Sir Terence Etherton, the master of the rolls, said that ministers had made no concluded assessments of whether the Saudi-led coalition had committed violations of international humanitarian law in the past, during the Yemen conflict, and made no attempt to do so.’


Britain has since resumed arms sales to Saudi Arabia, after International Trade Secretary Liz Truss told MPs that violations of international law were isolated incidents.

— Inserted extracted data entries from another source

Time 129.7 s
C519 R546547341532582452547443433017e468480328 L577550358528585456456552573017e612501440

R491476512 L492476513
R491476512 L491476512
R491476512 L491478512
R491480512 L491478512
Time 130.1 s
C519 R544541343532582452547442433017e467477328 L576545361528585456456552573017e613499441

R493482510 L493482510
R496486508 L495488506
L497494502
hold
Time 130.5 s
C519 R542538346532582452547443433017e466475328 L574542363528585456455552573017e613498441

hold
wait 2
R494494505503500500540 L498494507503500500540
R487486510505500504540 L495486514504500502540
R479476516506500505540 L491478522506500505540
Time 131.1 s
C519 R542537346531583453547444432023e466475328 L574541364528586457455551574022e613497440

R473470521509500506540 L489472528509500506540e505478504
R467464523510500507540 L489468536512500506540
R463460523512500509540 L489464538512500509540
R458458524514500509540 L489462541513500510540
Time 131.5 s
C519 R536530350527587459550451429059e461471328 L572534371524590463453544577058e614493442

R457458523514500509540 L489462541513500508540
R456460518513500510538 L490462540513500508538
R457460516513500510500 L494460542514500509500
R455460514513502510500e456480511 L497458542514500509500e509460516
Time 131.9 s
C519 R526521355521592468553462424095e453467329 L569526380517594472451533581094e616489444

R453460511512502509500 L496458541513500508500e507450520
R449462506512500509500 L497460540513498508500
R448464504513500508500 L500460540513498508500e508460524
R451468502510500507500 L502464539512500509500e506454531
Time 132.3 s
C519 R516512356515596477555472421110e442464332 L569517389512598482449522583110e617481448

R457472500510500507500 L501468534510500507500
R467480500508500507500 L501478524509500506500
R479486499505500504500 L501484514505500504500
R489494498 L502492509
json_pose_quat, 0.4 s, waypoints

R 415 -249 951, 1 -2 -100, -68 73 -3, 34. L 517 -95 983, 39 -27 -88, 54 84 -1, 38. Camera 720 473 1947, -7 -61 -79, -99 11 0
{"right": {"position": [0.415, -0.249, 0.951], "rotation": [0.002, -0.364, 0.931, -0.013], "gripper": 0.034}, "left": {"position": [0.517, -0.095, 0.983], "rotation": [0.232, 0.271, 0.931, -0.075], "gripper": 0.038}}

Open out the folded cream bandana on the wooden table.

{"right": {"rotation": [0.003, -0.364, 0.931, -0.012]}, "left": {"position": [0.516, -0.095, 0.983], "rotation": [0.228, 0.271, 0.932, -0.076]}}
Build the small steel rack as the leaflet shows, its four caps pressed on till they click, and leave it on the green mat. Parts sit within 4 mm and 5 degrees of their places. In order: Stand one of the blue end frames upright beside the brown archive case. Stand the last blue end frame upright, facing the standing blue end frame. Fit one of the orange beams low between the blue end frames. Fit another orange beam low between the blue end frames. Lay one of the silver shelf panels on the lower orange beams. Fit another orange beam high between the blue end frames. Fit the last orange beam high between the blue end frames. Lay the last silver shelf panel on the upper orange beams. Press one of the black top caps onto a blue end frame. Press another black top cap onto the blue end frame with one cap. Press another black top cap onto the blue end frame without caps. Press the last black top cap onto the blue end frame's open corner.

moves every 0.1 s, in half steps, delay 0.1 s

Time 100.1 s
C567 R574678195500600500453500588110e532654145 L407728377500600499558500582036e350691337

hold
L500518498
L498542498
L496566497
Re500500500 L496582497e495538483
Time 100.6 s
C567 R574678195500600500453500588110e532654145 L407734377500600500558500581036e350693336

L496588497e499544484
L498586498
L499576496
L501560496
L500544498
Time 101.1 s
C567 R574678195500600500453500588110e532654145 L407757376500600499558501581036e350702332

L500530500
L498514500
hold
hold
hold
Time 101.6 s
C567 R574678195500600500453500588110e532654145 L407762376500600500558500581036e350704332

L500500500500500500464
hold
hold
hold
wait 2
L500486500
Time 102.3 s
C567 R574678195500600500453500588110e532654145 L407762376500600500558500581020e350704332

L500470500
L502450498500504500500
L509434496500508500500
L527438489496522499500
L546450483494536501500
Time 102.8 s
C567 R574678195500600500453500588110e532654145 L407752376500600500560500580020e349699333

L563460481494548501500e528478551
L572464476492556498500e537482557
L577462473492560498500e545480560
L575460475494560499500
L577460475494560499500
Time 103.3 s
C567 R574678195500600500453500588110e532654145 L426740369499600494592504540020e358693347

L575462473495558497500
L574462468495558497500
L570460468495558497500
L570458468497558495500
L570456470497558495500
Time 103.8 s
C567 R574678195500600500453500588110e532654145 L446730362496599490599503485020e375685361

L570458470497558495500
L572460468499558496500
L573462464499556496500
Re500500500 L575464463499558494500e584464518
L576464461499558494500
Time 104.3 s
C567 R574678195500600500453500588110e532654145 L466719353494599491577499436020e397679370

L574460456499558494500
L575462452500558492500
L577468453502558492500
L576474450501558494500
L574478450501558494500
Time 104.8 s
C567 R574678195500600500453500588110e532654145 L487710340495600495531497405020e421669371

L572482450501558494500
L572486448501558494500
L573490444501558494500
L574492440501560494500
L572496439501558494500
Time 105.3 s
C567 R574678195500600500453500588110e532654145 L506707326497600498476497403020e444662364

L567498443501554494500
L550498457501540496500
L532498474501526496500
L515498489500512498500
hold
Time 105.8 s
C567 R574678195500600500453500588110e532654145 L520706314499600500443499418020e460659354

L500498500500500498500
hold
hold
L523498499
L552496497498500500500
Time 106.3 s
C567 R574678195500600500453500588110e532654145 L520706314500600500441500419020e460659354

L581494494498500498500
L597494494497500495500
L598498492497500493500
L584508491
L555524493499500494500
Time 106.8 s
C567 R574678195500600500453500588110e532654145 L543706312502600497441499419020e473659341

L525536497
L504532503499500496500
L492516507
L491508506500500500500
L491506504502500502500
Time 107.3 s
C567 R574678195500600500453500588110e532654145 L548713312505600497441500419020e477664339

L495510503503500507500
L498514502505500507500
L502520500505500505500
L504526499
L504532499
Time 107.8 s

One would be inclined to think that Saudi Arabia’s vast oil reserves are a certain deciding factor in such arms deals...



Does Yemen Have A Future?


Whilst we may complain about seemingly never-ending lockdowns and having to wear a facemask, spare a thought for the people of Yemen - particularly the children of Yemen. With the rollout of vaccines beginning in the UK, there may be finally light at the end of the tunnel. However, with ever worsening food shortages, lack of medical supplies and health professionals and continued military action, the nightmare in Yemen is far from over.


Despite this, young people in Yemen have not lost all hope. They believe that better days will come when bombs no longer fall on cities and towns and when children can be children.


Abdulrahman Al-Habshi, a young Yemeni computer scientist and social media consultant defiantly says, “As much as it pains me to say it, the situation is dismal. That doesn’t mean we the youth of Yemen don’t hope anymore. We do. But we can only pray that this war ends soon before we lose more of our family and friends to the senseless killing,” he said.


For now, all they know is war.


 

Gerard Scullion is 20 and from Carnlough, East Antrim. He studies Law at Queen’s University Belfast and takes an interest in matters of faith and politics.